By John Morris

The basic principles remain the same for married dads as for single ones, with one major difference. Whether you have full or partial custody of your kids, you’ll have less time with them than two-parent families.


Make a promise yourself to compensate every negative comment with five positive ones. More than anyone, you have the ability to shape your kids’ view of themselves;

Harness technology: Your kids are likely to be at least as internet-savvy as you. You can use e-mail or SMS, as well as sending them cards, tapes, or photo albums you compile of the times you’re able to spend together;


Get help: Don’t be afraid to ask relatives to lend a hand where appropriate. If you’re tired and overworked, you might be better off taking a break and leaving the kids with granny for an hour while you go for a run;


Keep your promises: Whatever their age, kids know what commitment is. One broken promise will break down all the credibility built by five kept ones. Your kids need to be able to count on you;

Watch your mouth: Never say anything bad about their mother and never let them overhear you doing so;

Spend time face-to-face: Make a point of spending time with each child individually. This needn’t be seem like counseling: you can go fishing, cycling, hiking or walking. It’ll do more to create strong bonds than any time spent participating in child-centred group activities. One rule no TV;

Learn to listen, show them how: Help your kids to learn to express their feelings in acceptable ways, such as: “I can understand why you’re upset. You’re allowed to talk about it, but not to hurt someone or break something because you’re feeling cross”. The best way to do this is to have self-control. You should set parameters and an example.
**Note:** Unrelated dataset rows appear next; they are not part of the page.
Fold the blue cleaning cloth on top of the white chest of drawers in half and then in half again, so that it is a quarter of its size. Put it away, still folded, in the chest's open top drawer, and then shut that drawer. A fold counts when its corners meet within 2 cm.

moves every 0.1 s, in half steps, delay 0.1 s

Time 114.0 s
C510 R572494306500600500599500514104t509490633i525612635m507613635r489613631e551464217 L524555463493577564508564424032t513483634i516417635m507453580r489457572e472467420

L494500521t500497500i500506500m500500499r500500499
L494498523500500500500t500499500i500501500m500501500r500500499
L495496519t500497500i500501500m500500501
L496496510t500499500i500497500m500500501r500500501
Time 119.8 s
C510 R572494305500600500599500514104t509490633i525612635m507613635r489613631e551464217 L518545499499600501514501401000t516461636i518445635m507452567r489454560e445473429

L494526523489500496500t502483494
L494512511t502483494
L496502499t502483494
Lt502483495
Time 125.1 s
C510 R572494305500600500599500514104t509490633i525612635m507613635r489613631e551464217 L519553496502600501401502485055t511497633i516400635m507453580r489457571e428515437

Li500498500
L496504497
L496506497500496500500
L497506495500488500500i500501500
Climbing Mount Everest without oxygen is one thing. Base-jumping off Half Dome Rock in Yosemite is another. But for real mettle, try getting your kids through supper, bath-time and into bed without losing your marbles.

Modern society means that most of us bookend our days with a couple of hours of time with our kids. The rest of the time is spent working, commuting and sleeping. If your children are small, you might spend some of this time haranguing them into eating their breakfast or supper, getting dressed or taking a bath.

This can be a time of family cohesion and harmony, where you gently usher your youngsters through the necessary activity while doing some bonding with them and getting some entertainment. Or it can be a sore travail involving several hours of raised voices, threats, tears and compacted molars.

The time that small children have supper, get bathed and go to bed has been dubbed the Suicide Hour. It’s when beleaguered, frazzled parents begin to ponder the merits of prescription drugs.

It needn’t be. Here are a few ways to ease the pain:


Discuss nights off with your partner: You might decide that on one or two nights each week she disappears entirely, leaving you to do everything. The next week it’s her turn. That way you each have a complete break from your routine. This might not work for families where both parents are needed to keep each other sane.

Get home early: Children have their own unique ways of expressing their displeasure about the fact that you worked late every night last week. On “your” nights, a few minutes outside in the garden, in a nearby park or even romping around the house can settle them down, burn off some calories and get them some fresh air. Some greenie-types maintain that walking barefoot on damp grass stabilises the body’s polarity, which is thrown out of kilter by being near things that generate static, like TV sets, computer monitors, motor vehicles and home appliances.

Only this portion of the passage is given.